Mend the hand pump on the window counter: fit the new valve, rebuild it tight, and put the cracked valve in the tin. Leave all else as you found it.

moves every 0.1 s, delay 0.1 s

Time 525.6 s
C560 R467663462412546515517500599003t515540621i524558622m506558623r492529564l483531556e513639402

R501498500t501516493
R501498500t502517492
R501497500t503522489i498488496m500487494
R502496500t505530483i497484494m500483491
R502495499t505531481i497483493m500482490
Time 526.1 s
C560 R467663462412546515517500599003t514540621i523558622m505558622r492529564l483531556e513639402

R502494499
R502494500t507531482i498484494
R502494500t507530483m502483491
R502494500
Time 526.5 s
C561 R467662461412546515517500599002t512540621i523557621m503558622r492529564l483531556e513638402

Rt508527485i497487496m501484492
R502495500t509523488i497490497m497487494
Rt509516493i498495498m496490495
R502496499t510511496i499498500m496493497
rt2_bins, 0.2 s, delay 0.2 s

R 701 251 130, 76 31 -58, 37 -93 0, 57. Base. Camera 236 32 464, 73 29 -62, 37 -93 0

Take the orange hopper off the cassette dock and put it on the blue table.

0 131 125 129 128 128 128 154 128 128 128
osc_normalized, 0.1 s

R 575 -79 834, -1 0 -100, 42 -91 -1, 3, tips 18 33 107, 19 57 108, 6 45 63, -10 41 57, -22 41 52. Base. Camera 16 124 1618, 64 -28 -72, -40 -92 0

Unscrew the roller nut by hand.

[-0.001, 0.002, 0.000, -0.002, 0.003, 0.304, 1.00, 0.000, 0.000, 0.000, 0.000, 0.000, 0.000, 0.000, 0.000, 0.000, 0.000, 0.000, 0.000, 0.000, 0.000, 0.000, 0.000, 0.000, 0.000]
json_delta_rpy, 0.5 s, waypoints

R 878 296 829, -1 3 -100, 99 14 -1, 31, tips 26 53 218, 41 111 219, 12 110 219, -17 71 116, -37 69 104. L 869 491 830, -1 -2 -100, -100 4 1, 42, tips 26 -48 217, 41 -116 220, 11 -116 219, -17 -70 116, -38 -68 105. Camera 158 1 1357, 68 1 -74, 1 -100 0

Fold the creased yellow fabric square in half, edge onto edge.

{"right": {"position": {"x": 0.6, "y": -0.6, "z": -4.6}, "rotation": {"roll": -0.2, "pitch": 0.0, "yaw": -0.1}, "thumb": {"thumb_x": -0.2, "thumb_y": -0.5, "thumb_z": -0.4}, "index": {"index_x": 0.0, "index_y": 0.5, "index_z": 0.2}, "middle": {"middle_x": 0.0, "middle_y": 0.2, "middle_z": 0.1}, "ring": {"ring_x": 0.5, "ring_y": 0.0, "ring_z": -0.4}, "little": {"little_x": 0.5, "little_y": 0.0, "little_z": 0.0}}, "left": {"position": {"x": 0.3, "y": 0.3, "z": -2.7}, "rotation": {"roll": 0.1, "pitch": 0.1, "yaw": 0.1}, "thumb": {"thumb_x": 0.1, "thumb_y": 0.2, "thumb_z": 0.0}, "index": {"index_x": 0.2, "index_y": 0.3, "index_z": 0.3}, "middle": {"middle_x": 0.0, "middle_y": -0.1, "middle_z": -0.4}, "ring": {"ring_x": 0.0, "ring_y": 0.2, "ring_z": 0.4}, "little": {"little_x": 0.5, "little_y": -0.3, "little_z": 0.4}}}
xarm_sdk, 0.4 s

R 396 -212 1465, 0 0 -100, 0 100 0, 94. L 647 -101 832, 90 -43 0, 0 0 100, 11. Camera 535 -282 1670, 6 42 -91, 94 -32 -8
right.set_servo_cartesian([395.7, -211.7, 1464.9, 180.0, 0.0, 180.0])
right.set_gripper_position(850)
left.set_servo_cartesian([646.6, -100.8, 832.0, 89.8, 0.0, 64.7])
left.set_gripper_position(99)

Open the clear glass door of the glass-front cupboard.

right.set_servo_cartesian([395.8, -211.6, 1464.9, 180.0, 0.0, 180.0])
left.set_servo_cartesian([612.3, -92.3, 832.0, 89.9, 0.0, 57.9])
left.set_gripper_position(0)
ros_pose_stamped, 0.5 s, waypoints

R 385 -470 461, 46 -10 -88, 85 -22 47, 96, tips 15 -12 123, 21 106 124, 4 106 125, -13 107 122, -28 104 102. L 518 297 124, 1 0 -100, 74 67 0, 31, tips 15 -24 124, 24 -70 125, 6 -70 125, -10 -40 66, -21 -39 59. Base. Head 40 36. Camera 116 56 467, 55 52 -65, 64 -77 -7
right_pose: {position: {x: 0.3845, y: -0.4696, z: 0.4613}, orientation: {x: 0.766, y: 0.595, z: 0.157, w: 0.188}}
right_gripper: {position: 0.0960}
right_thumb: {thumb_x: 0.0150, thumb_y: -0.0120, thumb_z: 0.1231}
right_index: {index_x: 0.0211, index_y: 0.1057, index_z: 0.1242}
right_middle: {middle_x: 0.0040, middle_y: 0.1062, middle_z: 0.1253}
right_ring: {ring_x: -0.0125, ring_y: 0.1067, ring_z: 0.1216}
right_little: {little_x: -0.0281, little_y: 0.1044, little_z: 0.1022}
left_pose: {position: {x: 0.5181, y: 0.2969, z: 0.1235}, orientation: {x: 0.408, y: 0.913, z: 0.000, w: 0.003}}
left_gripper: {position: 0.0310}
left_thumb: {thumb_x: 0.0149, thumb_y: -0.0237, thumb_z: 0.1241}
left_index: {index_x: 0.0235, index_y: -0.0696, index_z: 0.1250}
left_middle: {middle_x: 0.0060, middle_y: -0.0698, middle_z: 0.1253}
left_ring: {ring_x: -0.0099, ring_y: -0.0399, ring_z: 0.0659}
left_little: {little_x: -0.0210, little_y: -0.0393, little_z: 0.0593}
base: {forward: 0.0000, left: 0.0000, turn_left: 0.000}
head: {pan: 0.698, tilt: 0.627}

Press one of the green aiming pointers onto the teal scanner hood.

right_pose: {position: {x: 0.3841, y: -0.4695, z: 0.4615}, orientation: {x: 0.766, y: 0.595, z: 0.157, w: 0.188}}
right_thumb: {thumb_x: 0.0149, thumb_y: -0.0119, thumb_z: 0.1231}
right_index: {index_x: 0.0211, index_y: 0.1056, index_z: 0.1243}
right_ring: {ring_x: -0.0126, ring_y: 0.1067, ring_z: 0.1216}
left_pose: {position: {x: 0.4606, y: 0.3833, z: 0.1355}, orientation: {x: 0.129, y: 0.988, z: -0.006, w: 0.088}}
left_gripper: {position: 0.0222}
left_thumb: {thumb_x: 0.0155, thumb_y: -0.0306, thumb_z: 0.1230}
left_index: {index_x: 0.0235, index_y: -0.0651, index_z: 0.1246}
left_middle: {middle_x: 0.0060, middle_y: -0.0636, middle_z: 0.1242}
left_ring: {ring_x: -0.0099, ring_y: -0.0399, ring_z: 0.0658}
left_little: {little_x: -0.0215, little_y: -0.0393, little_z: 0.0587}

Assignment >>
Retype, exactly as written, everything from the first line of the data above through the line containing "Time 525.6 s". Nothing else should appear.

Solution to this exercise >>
Mend the hand pump on the window counter: fit the new valve, rebuild it tight, and put the cracked valve in the tin. Leave all else as you found it.

moves every 0.1 s, delay 0.1 s

Time 525.6 s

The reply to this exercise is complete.